【Netty】Pipeline

Pipeline的初始化

ChannelPipeline是一个双向链表，在Channel构建的过程中，创建了ChannelPipeline，初始化了头结点head和尾节点tail：

public abstract class AbstractChannel extends DefaultAttributeMap implements Channel {
   final AbstractChannelHandlerContext head;
   final AbstractChannelHandlerContext tail;
  
   protected AbstractChannel(Channel parent) {
        this.parent = parent;
        id = newId();
        unsafe = newUnsafe();
        // 创建pipeline
        pipeline = newChannelPipeline();
    }
  
    protected DefaultChannelPipeline newChannelPipeline() {
        return new DefaultChannelPipeline(this);
    }
}

// DefaultChannelPipeline
public class DefaultChannelPipeline implements ChannelPipeline {
    protected DefaultChannelPipeline(Channel channel) {
        this.channel = ObjectUtil.checkNotNull(channel, "channel");
        succeededFuture = new SucceededChannelFuture(channel, null);
        voidPromise =  new VoidChannelPromise(channel, true);
        // 尾节点
        tail = new TailContext(this);
        // 头结点
        head = new HeadContext(this);

        head.next = tail;
        tail.prev = head;
    }
}

HeadContext

HeadContext是头结点，它既实现了ChannelOutboundHandler又实现了ChannelInboundHandler，它比TailContext多了一个Unsafe类型的变量：

// HeadContext
   final class HeadContext extends AbstractChannelHandlerContext
           implements ChannelOutboundHandler, ChannelInboundHandler {
       // 比tailContext多了一个Unsafe类型的变量
       private final Unsafe unsafe;
       HeadContext(DefaultChannelPipeline pipeline) {
           super(pipeline, null, HEAD_NAME, HeadContext.class);
           unsafe = pipeline.channel().unsafe();
           setAddComplete();
       }
   }

HeadContext继承关系：

TailContext

TailContext是尾节点，它实现了ChannelInboundHandler，InboundHandler是入站处理器：

    // TailContext
    final class TailContext extends AbstractChannelHandlerContext implements ChannelInboundHandler {
        TailContext(DefaultChannelPipeline pipeline) {
            // 构造函数初始化
            super(pipeline, null, TAIL_NAME, TailContext.class);
            setAddComplete();
        }
    }
  
abstract class AbstractChannelHandlerContext implements ChannelHandlerContext, ResourceLeakHint {
    AbstractChannelHandlerContext(DefaultChannelPipeline pipeline, EventExecutor executor,
                                  String name, Class<? extends ChannelHandler> handlerClass) {
        this.name = ObjectUtil.checkNotNull(name, "name");
        this.pipeline = pipeline;
        this.executor = executor;
        // 一个掩码，代表需要那些方法需要执行，后面会说到
        this.executionMask = mask(handlerClass);.
        ordered = executor == null || executor instanceof OrderedEventExecutor;
    }
}

TailContext继承关系：

Pipeline添加ChannelHandler

ChannelHandler分为入站ChannelInboundHandler 和出站ChannelOutboundHandler 两种处理器，看下他们的继承关系：

ChannelInboundHandler

ChannelOutboundHandler

ChannelInboundHandler和ChannelOutboundHandler都是ChannelHandler的子类。
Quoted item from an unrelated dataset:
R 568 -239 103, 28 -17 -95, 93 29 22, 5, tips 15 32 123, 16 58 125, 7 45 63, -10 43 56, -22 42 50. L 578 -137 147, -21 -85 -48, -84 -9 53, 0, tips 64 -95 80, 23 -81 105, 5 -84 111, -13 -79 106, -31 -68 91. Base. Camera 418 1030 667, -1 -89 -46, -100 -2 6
ChannelInboundHandler是入站处理器，如果以服务端为角度，那么入站指的就是从客户端发送过来数据（数据流向从客户端到服务端），触发从头结点HeadContext开始事件传播，一直到尾节点TailContext结束。

ChannelOutboundHandler是出站处理器，与ChannelInboundHandler相反，同样以服务器为角度，数据流向从服务端到客户端就是出站，它会从TailContext开始，一直到HeadContext结束。

向Pipeline双向链表中添加ChannelHandler处理器

在创建ServerBootstrap的时候，有一步是为ServerBootstrap设置ChannelHandler，通过addLast方法向Pipeline中添加Handler：

ServerBootstrap b = new ServerBootstrap();
b.group(bossGroup, workerGroup)
        .channel(NioServerSocketChannel.class) // 设置channel类型
        .localAddress(new InetSocketAddress(port)) // 设置端口
        .childHandler(new ChannelInitializer<SocketChannel>() { // 设置channelHandler
            @Override
            public void initChannel(SocketChannel ch) {
                ch.pipeline()
                        .addLast("handler", new HttpServerHandler());// 自定义Handler
            }
        })

DefaultChannelPipeline中实现了addLast方法：

1. 检查是否重复添加Handler
2. 创建Pipeline节点
3. 将节点加入到Pipeline双向链表中
4. 回调handlerAdded方法

public class DefaultChannelPipeline implements ChannelPipeline {
    @Override
    public final ChannelPipeline addLast(EventExecutorGroup group, String name, ChannelHandler handler) {
        final AbstractChannelHandlerContext newCtx;
        // 加锁
        synchronized (this) {
            // 检查是否重复添加
            checkMultiplicity(handler);
            // 创建Pipeline节点，是DefaultChannelHandlerContext类型的对象
            newCtx = newContext(group, filterName(name, handler), handler);
            // 添加到Pipline中
            addLast0(newCtx);
            if (!registered) {
                newCtx.setAddPending();
                callHandlerCallbackLater(newCtx, true);
                return this;
            }

            EventExecutor executor = newCtx.executor();
            if (!executor.inEventLoop()) {
                callHandlerAddedInEventLoop(newCtx, executor);
                return this;
            }
        }
        // 回调 handlerAdded 
        callHandlerAdded0(newCtx);
        return this;
    }
}

检查重复添加

检查重复添加的时候会判断当前的Handler是否是非共享（共享指的是可以添加到多个ChannelPipeline中）的，并且added状态为已添加，如果满足这个条件将抛出异常，防止重复添加。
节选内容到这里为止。